RankingFactorizationRecommender.evaluate(dataset, metric='auto', exclude_known_for_precision_recall=True, target=None, verbose=True, **kwargs)

Evaluate the model’s ability to make rating predictions or recommendations.

If the model is trained to predict a particular target, the default metric used for model comparison is root-mean-squared error (RMSE). Suppose \(y\) and \(\widehat{y}\) are vectors of length \(N\), where \(y\) contains the actual ratings and \(\widehat{y}\) the predicted ratings. Then the RMSE is defined as

\[RMSE = \sqrt{\frac{1}{N} \sum_{i=1}^N (\widehat{y}_i - y_i)^2} .\]

If the model was not trained on a target column, the default metrics for model comparison are precision and recall. Let \(p_k\) be a vector of the \(k\) highest ranked recommendations for a particular user, and let \(a\) be the set of items for that user in the groundtruth dataset. The “precision at cutoff k” is defined as

\[P(k) = \frac{ | a \cap p_k | }{k}\]

while “recall at cutoff k” is defined as

\[R(k) = \frac{ | a \cap p_k | }{|a|}\]
dataset : SFrame

An SFrame that is in the same format as provided for training.

metric : str, {‘auto’, ‘rmse’, ‘precision_recall’}, optional

Metric to use for evaluation. The default automatically chooses ‘rmse’ for models trained with a target, and ‘precision_recall’ otherwise.

exclude_known_for_precision_recall : bool, optional

A useful option for evaluating precision-recall. Recommender models have the option to exclude items seen in the training data from the final recommendation list. Set this option to True when evaluating on test data, and False when evaluating precision-recall on training data.

target : str, optional

The name of the target column for evaluating rmse. If the model is trained with a target column, the default is to using the same column. If the model is trained without a target column and metric is set to ‘rmse’, this option must provided by user.

verbose : bool, optional

Enables verbose output. Default is verbose.

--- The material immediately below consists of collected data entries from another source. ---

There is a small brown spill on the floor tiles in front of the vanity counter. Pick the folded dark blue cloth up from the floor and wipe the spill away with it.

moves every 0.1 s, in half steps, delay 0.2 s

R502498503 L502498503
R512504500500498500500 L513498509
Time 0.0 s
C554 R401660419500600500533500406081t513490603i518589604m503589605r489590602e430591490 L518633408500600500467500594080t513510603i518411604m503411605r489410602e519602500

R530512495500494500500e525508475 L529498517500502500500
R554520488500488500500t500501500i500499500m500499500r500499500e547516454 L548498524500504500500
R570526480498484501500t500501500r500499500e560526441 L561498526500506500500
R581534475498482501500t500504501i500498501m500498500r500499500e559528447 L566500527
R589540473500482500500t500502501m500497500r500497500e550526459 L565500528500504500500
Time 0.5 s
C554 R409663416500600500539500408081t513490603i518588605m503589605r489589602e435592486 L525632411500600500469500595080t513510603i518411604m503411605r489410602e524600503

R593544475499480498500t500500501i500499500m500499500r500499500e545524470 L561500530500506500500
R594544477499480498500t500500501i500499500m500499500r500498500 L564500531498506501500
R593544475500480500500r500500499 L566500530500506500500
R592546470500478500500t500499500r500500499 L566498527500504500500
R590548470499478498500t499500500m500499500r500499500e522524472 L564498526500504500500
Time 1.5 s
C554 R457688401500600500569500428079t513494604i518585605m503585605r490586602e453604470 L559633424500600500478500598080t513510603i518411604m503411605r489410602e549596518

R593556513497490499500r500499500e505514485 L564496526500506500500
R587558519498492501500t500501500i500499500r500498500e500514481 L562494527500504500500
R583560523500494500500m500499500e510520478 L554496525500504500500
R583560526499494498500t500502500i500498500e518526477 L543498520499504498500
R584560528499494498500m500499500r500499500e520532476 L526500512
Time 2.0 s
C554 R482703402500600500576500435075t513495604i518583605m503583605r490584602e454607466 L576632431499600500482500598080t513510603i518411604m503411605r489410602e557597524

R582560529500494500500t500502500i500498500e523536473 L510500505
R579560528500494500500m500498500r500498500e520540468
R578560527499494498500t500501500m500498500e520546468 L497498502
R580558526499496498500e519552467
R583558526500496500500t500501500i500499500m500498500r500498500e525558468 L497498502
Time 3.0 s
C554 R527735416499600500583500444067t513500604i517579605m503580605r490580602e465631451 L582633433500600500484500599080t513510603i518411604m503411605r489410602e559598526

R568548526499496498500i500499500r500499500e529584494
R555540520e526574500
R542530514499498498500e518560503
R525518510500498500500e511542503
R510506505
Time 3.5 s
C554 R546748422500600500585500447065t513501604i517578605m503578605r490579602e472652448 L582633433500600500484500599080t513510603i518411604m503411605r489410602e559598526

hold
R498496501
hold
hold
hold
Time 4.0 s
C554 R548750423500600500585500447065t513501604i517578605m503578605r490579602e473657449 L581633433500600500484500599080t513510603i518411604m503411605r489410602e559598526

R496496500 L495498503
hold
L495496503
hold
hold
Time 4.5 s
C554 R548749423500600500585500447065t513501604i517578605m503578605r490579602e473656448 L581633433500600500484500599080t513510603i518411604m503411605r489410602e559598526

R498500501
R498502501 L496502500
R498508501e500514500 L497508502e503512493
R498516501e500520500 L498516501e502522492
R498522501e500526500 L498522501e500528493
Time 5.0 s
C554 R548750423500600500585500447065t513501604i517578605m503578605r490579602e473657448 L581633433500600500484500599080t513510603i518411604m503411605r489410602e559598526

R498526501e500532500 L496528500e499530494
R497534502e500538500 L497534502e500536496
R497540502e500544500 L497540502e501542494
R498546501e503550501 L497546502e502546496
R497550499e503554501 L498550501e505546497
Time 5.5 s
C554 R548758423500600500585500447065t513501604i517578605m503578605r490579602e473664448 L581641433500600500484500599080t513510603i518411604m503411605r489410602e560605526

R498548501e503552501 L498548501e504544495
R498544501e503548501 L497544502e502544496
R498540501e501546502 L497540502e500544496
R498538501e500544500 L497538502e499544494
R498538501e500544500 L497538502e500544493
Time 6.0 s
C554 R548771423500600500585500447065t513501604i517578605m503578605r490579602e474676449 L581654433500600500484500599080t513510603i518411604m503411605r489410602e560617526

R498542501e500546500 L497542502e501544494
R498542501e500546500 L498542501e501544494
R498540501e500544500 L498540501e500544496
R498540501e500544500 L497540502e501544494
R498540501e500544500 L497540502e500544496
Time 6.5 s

When metric is set to ‘precision_recall’, these parameters are passed on to evaluate_precision_recall().

out : SFrame or dict

Results from the model evaluation procedure. If the model is trained on a target (i.e. RMSE is the evaluation criterion), a dictionary with three items is returned: items rmse_by_user and rmse_by_item are SFrames with per-user and per-item RMSE, while rmse_overall is the overall RMSE (a float). If the model is trained without a target (i.e. precision and recall are the evaluation criteria) an SFrame is returned with both of these metrics for each user at several cutoff values.

See also

evaluate_precision_recall, evaluate_rmse, precision_recall_by_user


>>> import turicreate as tc
>>> sf = tc.SFrame('https://static.turi.com/datasets/audioscrobbler')
>>> train, test = tc.recommender.util.random_split_by_user(sf)
>>> m = tc.recommender.create(train, target='target')
>>> eval = m.evaluate(test)